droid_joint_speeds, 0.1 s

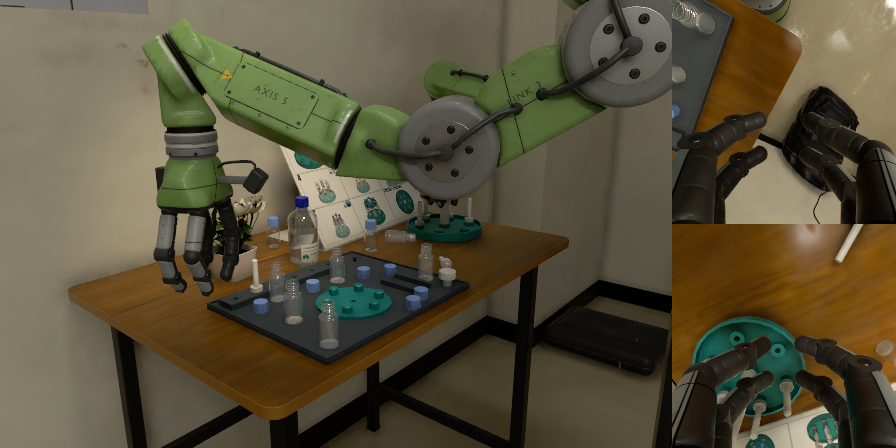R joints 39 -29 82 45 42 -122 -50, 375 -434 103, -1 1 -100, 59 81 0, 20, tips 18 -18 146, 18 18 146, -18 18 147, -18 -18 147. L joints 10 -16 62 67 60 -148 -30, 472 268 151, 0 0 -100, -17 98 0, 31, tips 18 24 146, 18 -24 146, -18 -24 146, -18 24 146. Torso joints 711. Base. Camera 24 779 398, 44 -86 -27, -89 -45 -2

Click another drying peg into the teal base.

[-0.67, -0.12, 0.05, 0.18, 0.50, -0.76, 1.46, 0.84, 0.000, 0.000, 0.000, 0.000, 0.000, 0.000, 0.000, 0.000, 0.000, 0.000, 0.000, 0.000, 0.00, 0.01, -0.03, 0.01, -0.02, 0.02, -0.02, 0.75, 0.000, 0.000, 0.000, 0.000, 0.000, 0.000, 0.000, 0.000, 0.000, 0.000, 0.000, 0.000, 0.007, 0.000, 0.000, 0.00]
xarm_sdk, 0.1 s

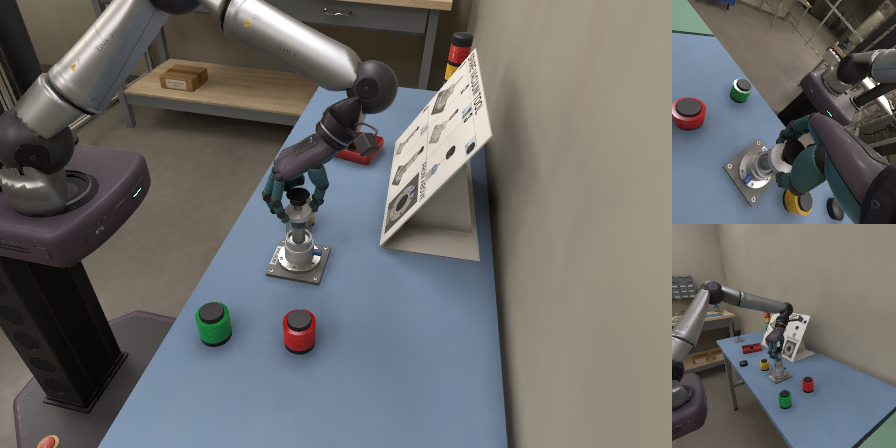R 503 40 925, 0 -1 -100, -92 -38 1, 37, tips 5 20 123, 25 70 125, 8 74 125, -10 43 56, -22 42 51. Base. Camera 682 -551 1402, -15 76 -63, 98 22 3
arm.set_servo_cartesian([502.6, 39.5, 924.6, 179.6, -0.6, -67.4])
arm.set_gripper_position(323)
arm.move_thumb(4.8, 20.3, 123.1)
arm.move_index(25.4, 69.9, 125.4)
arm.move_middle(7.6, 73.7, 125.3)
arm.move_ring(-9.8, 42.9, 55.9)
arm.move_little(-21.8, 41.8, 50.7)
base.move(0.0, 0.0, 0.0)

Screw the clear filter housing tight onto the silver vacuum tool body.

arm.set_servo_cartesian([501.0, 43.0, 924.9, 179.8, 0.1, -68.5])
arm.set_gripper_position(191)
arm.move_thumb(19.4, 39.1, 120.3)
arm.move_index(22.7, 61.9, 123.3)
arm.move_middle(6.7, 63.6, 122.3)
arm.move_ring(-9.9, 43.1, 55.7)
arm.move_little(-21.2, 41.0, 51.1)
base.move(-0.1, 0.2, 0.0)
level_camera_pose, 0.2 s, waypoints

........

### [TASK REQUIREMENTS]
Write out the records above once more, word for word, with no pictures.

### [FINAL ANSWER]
droid_joint_speeds, 0.1 s

R joints 39 -29 82 45 42 -122 -50, 375 -434 103, -1 1 -100, 59 81 0, 20, tips 18 -18 146, 18 18 146, -18 18 147, -18 -18 147. L joints 10 -16 62 67 60 -148 -30, 472 268 151, 0 0 -100, -17 98 0, 31, tips 18 24 146, 18 -24 146, -18 -24 146, -18 24 146. Torso joints 711. Base. Camera 24 779 398, 44 -86 -27, -89 -45 -2

Click another drying peg into the teal base.

[-0.67, -0.12, 0.05, 0.18, 0.50, -0.76, 1.46, 0.84, 0.000, 0.000, 0.000, 0.000, 0.000, 0.000, 0.000, 0.000, 0.000, 0.000, 0.000, 0.000, 0.00, 0.01, -0.03, 0.01, -0.02, 0.02, -0.02, 0.75, 0.000, 0.000, 0.000, 0.000, 0.000, 0.000, 0.000, 0.000, 0.000, 0.000, 0.000, 0.000, 0.007, 0.000, 0.000, 0.00]
xarm_sdk, 0.1 s

R 503 40 925, 0 -1 -100, -92 -38 1, 37, tips 5 20 123, 25 70 125, 8 74 125, -10 43 56, -22 42 51. Base. Camera 682 -551 1402, -15 76 -63, 98 22 3
arm.set_servo_cartesian([502.6, 39.5, 924.6, 179.6, -0.6, -67.4])
arm.set_gripper_position(323)
arm.move_thumb(4.8, 20.3, 123.1)
arm.move_index(25.4, 69.9, 125.4)
arm.move_middle(7.6, 73.7, 125.3)
arm.move_ring(-9.8, 42.9, 55.9)
arm.move_little(-21.8, 41.8, 50.7)
base.move(0.0, 0.0, 0.0)

Screw the clear filter housing tight onto the silver vacuum tool body.

arm.set_servo_cartesian([501.0, 43.0, 924.9, 179.8, 0.1, -68.5])
arm.set_gripper_position(191)
arm.move_thumb(19.4, 39.1, 120.3)
arm.move_index(22.7, 61.9, 123.3)
arm.move_middle(6.7, 63.6, 122.3)
arm.move_ring(-9.9, 43.1, 55.7)
arm.move_little(-21.2, 41.0, 51.1)
base.move(-0.1, 0.2, 0.0)
level_camera_pose, 0.2 s, waypoints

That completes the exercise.